Au-delà des fours et des chaînes de production, les autorités mettent également en avant les activités susceptibles de se développer autour de cette nouvelle implantation. Collecte et tri des ferrailles, transport, logistique, stockage, maintenance industrielle, sous-traitance, distribution et commercialisation constituent autant de maillons potentiels d’une nouvelle chaîne de valeur. Selon le communiqué présidentiel, cette dynamique est appelée à favoriser l’émergence de PME, de nouveaux métiers et d’opportunités d’emploi, notamment pour les jeunes.

L’autre enjeu concerne la dépendance extérieure.
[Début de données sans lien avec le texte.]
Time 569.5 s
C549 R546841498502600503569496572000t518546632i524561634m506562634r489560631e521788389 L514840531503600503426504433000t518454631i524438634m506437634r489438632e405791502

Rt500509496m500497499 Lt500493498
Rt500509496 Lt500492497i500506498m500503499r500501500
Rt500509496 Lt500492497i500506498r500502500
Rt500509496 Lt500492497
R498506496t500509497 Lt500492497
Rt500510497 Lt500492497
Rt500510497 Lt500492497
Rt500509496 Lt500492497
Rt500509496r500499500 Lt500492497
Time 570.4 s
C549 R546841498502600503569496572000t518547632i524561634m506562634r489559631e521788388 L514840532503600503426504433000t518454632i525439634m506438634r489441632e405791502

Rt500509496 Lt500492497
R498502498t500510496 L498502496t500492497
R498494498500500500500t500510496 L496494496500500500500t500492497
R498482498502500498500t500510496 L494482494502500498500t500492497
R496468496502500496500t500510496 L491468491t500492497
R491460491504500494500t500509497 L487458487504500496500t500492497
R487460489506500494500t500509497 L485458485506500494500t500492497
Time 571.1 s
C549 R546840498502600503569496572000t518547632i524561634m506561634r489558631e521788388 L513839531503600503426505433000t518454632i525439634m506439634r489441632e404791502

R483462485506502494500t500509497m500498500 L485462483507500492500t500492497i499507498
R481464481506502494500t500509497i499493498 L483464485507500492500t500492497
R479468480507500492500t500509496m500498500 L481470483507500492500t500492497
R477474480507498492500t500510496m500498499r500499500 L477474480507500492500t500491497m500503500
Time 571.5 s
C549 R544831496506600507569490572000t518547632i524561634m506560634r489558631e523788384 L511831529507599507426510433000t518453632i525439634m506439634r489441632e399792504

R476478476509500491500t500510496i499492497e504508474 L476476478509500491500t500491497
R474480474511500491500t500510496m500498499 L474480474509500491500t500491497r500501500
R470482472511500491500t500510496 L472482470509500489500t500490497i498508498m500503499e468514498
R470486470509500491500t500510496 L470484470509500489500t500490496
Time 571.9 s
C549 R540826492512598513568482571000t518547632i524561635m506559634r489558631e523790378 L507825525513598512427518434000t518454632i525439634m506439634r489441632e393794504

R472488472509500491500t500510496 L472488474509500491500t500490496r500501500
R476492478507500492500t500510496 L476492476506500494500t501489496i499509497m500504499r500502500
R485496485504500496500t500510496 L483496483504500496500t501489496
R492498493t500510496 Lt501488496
En produisant davantage d’acier sur son territoire, le Gabon cherche à renforcer progressivement ses capacités de production et à substituer une partie de la fabrication locale aux produits sidérurgiques importés. Cette orientation doit également permettre de conserver sur le territoire une part plus importante de la valeur générée par la transformation.

C’est dans cette perspective que la présidence inscrit la nouvelle implantation des Aciéries du Gabon dans sa stratégie de souveraineté économique. L’ambition annoncée consiste d’abord à satisfaire les besoins du marché national, avant d’envisager, à terme, des débouchés dans les pays d’Afrique centrale.

La portée réelle de cette nouvelle unité devra néanmoins être appréciée à l’aune de plusieurs indicateurs : volumes effectivement produits à Port-Gentil, emplois directs et indirects créés, capacité de la filière locale à fournir suffisamment de rebuts ferreux, compétitivité des produits fabriqués et part des importations qui pourra effectivement être remplacée. Le communiqué présidentiel ne précise notamment ni la capacité annuelle du nouveau site ni le nombre d’emplois directement associés à son démarrage.

Le lancement de cette production marque ainsi davantage un point de départ qu’un aboutissement. Pour Port-Gentil, longtemps associée à l’industrie pétrolière, l’implantation ouvre une nouvelle perspective de diversification industrielle. Pour le Gabon, elle traduit surtout la volonté affichée de développer des capacités de transformation sur place plutôt que de dépendre systématiquement de produits fabriqués à l’extérieur.

La formule mise en avant par la Communication présidentielle résume cette orientation : produire et transformer davantage au Gabon afin d’y créer de la richesse et des emplois. Reste désormais à la nouvelle unité de Port-Gentil à inscrire cette ambition dans la durée, à travers ses volumes de production, sa compétitivité et son intégration effective au tissu économique national.